Never Cry Over Spilt Milk
As a sixth grader, my personal perspective on life was that school comes first and good grades will get myself far. How far and to where? I had no idea. I didn’t have many friends and that didn’t bother me. I concentrated on school and was a perfectionist. If something didn’t go my way, I dealt with it by pouting and crying. Of course, I’ve grown up (I hope). Reminiscing about my elementary school memories, one particularly sticks out. I will never forget the day when my sixth grade teacher say to me, “Erin, don’t cry over spilt milk.” I realized how much of a baby I was and how much I let little red check marks on my test affect my emotional stability.
I didn’t feel confident taking the test in the first place, so I knew it wasn’t going to be pretty. When my teacher placed that test face down on my test, I immediately flipped it over and saw that I missed more than half of the test questions. I was devastated. Yes, as a sixth grader, I worried about grades on all my tests. I felt a sense of immense failure overwhelming my body. I knew I had reached a point in which I took grades a bit too serious. I started to cry. I worried that my parents would be disappointed. I was my parents’ pride and joy, and look what I did: I got less than a 50% on a science test in sixth grade.
My teacher kneeled down beside me and asked what was wrong. I didn’t respond and kept on weeping quietly with my head down hidden in my crossed arms on my desk. I was extremely embarrassed because I was obviously the only one in my class who took school way too seriously, and I was making a huge deal out of simply nothing. My teacher rubbed her hand up and down my upper back in an attempt to comfort me. She then told me “Erin, don’t cry over spilt milk. It’ll all be fine. It’s just a test.” I had never heard that expression before in my life. I gathered myself together.
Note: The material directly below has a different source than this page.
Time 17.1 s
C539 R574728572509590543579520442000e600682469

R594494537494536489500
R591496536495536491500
Why couldn’t I just keep it in and at least cry when I got home? The test grade really wasn’t a big deal, and I made it to be. I definitely cried over a spilt glass of milk.
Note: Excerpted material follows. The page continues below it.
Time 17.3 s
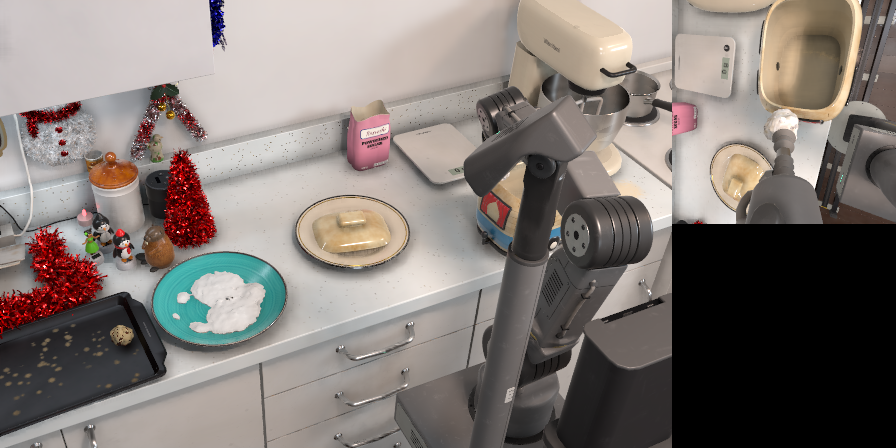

From then on, I figured the concept of perfectionism isn’t real. Now, I don’t look at things having the ability to be perfect, but as having potential to be extraordinary. Working on something to be absolutely flawless is almost impossible, so why waste my time on one thing, when I can reach my own potential on that thing and move on to something else I have potential in excelling in. I have decided to not let a glass of spilt milk ruin my ability to reach what I have defined as my true, full potential.